Significant changes in American health care are unfolding beyond hospitals and nursing facilities.
The rise of artificial intelligence, telehealth, remote monitoring, and innovative care models is allowing many Americans to access quality care right at home, which is where they prefer it.
This shift is particularly beneficial for older adults. Many of them wish to stay in their homes, holding on to their independence and maintaining ties with family and community. After all, aging well isn’t just about what feels nice; it’s also tied to dignity and a decent quality of life.
Even President Trump recognized this need when he pledged support for seniors wanting to live in their own homes longer. Since reassuming office, his administration has made strides toward that aim. Earlier this year, he enacted legislation that extends Medicare’s Home Acute Hospital Care Program through 2030, which allows qualifying seniors to receive hospital-level care at home. Additionally, efforts like the GUIDE Dementia Model are meant to support those with Alzheimer’s and their caregivers in remaining at home.
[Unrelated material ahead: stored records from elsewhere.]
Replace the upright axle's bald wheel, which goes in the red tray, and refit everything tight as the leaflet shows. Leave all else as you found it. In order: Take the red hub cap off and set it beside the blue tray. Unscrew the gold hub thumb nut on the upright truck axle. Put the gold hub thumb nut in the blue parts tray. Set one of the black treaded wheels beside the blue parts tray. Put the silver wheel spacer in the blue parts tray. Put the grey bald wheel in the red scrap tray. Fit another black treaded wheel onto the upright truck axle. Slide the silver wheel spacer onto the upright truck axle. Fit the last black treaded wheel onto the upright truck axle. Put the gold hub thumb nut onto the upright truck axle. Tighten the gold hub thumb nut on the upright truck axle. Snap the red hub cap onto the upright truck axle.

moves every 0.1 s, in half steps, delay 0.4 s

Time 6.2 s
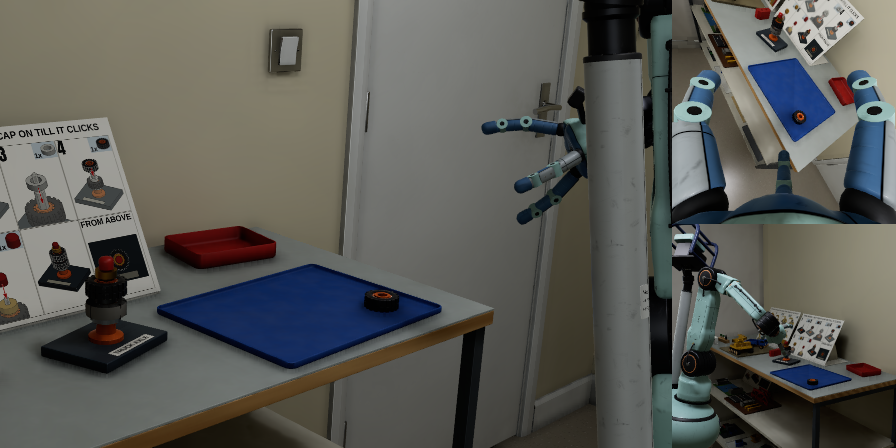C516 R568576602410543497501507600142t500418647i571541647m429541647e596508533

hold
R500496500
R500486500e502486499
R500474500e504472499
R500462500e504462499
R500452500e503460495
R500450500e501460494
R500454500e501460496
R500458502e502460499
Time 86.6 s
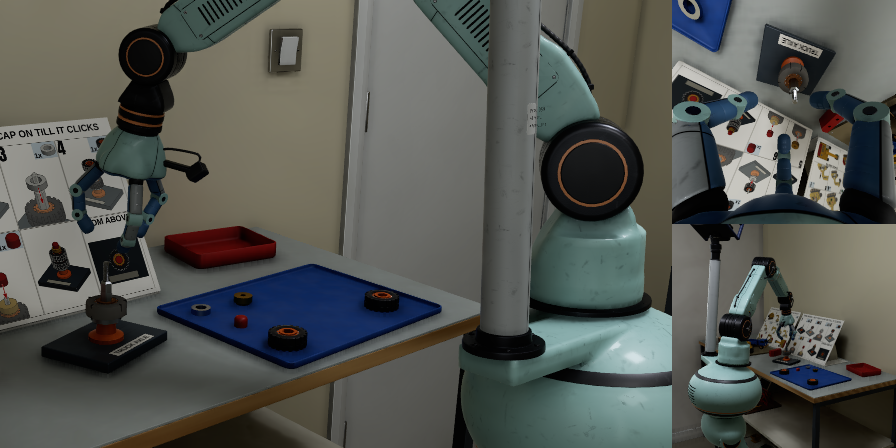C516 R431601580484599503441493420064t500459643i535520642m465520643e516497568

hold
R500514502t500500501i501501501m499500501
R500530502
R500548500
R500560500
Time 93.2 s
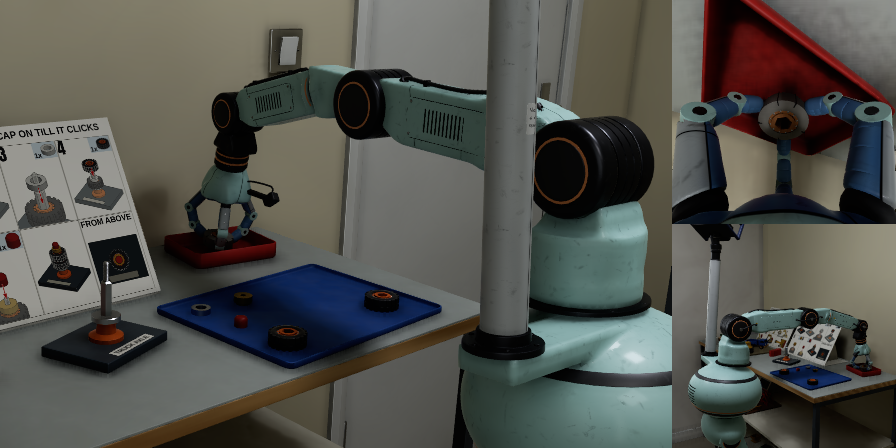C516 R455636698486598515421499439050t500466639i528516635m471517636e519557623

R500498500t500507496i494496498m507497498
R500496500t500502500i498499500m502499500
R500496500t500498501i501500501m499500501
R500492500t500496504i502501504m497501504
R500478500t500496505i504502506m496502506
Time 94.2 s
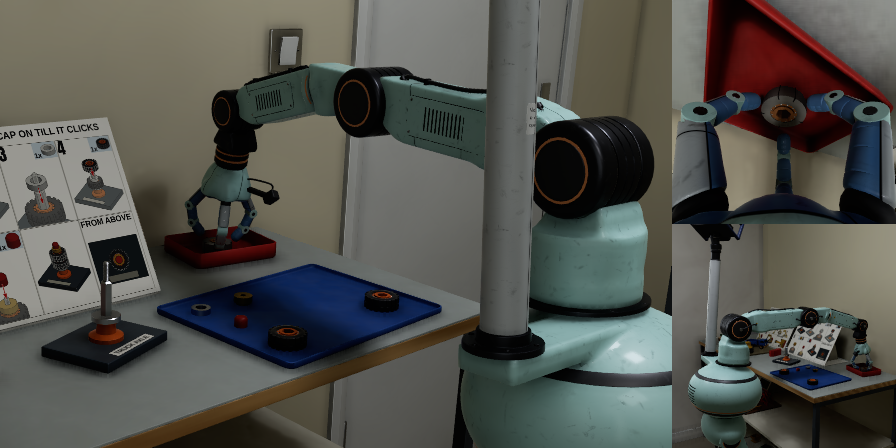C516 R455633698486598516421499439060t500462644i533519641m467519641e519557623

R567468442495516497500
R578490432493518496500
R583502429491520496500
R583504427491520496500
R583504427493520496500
There’s also the ongoing flexibility of Medicare telehealth, which aims to reduce the need for trips to hospitals or clinics.
All these initiatives reflect a broader vision of health care; one that prioritizes patient care over institutionalization. For many older adults, this means receiving support in a much more comfortable environment, thus preserving their independence and familial connections.
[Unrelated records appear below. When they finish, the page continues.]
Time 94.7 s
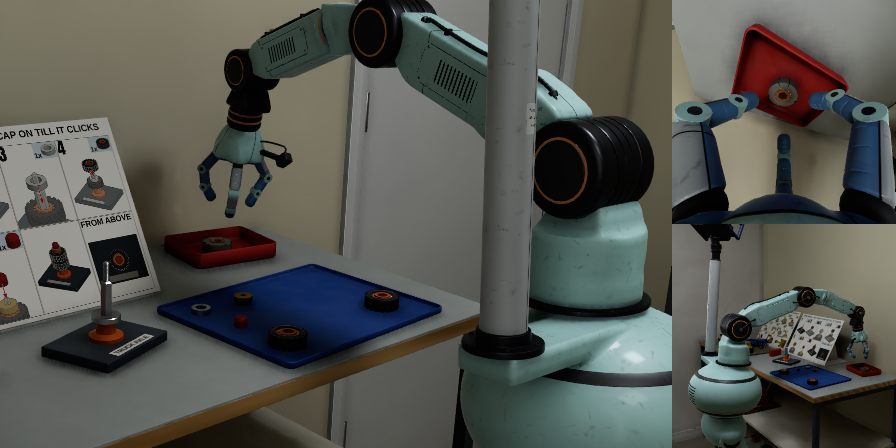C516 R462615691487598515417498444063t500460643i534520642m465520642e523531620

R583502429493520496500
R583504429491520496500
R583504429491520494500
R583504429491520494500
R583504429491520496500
Nevertheless, the success of home care hinges on public trust in these programs. Recently, it’s been evident that some initiatives meant to assist seniors have become targets for fraud. Home health care, hospice services, and other benefits are increasingly exploited by those aiming to profit from Medicare and Medicaid.
For instance, there’s an alarming concentration of hospice and home health providers in Los Angeles County, with over a hundred hospices found in one office building. An elaborate network has also been discovered, cycling the same Medicare beneficiaries among various agencies to collect new federal payments while bypassing traditional fraud detectors.
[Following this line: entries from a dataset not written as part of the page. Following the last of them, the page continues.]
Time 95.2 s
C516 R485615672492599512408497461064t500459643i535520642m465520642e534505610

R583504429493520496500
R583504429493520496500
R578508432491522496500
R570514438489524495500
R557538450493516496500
This isn’t only an issue for elder care, as shown by the recent revelation that over 1 million individuals obtained Obamacare benefits without valid Social Security numbers.
Ultimately, the expansion of health benefits relies heavily on public confidence. If taxpayers believe these programs are prone to waste and fraud, support for their continuation could wane, putting genuine providers under more scrutiny—and aging seniors who depend on these services might be left to bear the consequences.
Pursuing fraud prevention is as crucial as expanding access. The administration has initiated a large-scale investigation into health care fraud, formed a cross-government task force led by Vice President J.D. Vance, intensified enforcement in known fraud hotspots, and increased scrutiny of providers suspected of misusing federal health programs. These actions go hand-in-hand with helping seniors age more comfortably and safely.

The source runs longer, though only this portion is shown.